Fue la única vez que lo vi en Cuba. En el año 80 se desató el éxodo. A principios del 82 fundó en Miami, con un grupo de escritores jóvenes recién llegados al exilio, la Revista Mariel. Trabajamos en ella hasta el 84, a veces de madrugada, pagándola con nuestros modestos salarios, mientras de día nos ganábamos la vida como mejor podíamos: Reinaldo, el más afortunado, daba cursos en universidades; yo cargaba cajas en un almacén; otros eran empleados de talleres, de fábricas y de supermercados A veces discutíamos sobre libros y política hasta que amanecía. Luego Mariel se acabó. Tantas historias.

Reinaldo vivía en Nueva York y odiaba Miami, aunque seguía viniendo cada dos o tres meses, incapaz de estar lejos por demasiado tiempo de esta ciudad repleta de cubanos. Yo había dejado de beber y hacía una vida de recluso, pero cuando él venía íbamos a la playa y leíamos y hablábamos sentados en la arena. Su virulencia me causaba un efecto parecido a una droga. Me reprochaba mi absoluta abstinencia, que no se limitaba al alcohol.

—Para escribir hay que vivir intensamente —me decía.

Yo me mortificaba.

—No creo en dogmas, ni siquiera en los dogmas de la libertad —respondía yo, tratando de adoptar un aire indiferente.

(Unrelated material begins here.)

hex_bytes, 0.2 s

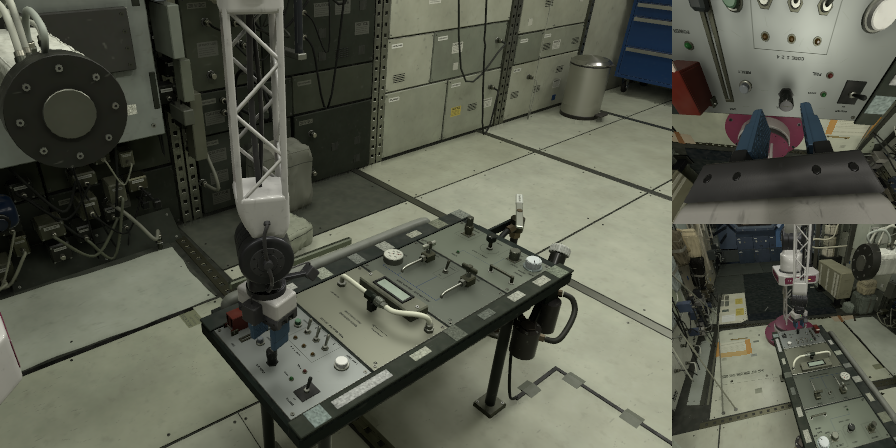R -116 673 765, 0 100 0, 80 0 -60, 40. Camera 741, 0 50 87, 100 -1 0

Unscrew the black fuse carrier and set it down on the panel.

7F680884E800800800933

Él, que no soportaba que lo contradijeran, me decía:

—Te has vuelto un santurrón.

O lo que era un insulto mucho peor en su boca:

—Vas camino de ser un escritor realista.

Yo terminaba por echarme a reír. Nadábamos un rato, aunque siempre me cansaba primero: Reinaldo era un infatigable nadador.

Escribo estos recuerdos en un hotel de Miami Beach, donde he venido a pasarme unos días. El balcón de mi cuarto da a la playa. Si no estuviera aquí tal vez nunca lo hiciera. Algunas veces me han pedido que escriba algo sobre Reinaldo: una anécdota, una impresión personal, cualquier cosa. Siempre digo que lo voy a pensar, pero que me resulta difícil. Tengo pudor al hablar de los muertos, sobre todo de un muerto como Reinaldo, que inspiraba como pocas personas que yo haya conocido el odio y el amor, la admiración y el más feroz rechazo.

Pero anoche me senté en el balcón y estuve oyendo el ruido de las olas, y por supuesto pensé mucho en él, que veneraba el mar y toda su expresión de fuerza ciega, que es brutal y serena al mismo tiempo. Y esta mañana me puse a escribir.

Quiero pasar por alto el inventario de las desavenencias; la vida resulta demasiado breve para estar desgranando todo el tiempo un rosario de cóleras. Esta verdad Reinaldo nunca quiso aceptarla.

La noche que supe que se había suicidado (Orlando Alomá me llamó por teléfono para decírmelo) estuve leyendo hasta el amanecer el manuscrito de su novela El color del verano, que me había enviado desde Nueva York unos días antes, pidiéndome que me encargara de la edición “si algo pasaba”. Y leyendo durante toda la noche me olvidé que había muerto, y varias veces me reí a carcajadas de sus insospechables ocurrencias.

Reinaldo tuvo muy pocos amigos. Quizá cuando ya él se acercaba al final yo fui uno de ellos, aunque eso en realidad no es importante.

Lo vital para mí es que fui por momentos testigo de ese inaudito derroche de energía. De él se puede decir lo que alguien dijo de Roberto Arlt: “No podía uno llegar a ser su amigo, porque no se puede ser amigo de una catarata”.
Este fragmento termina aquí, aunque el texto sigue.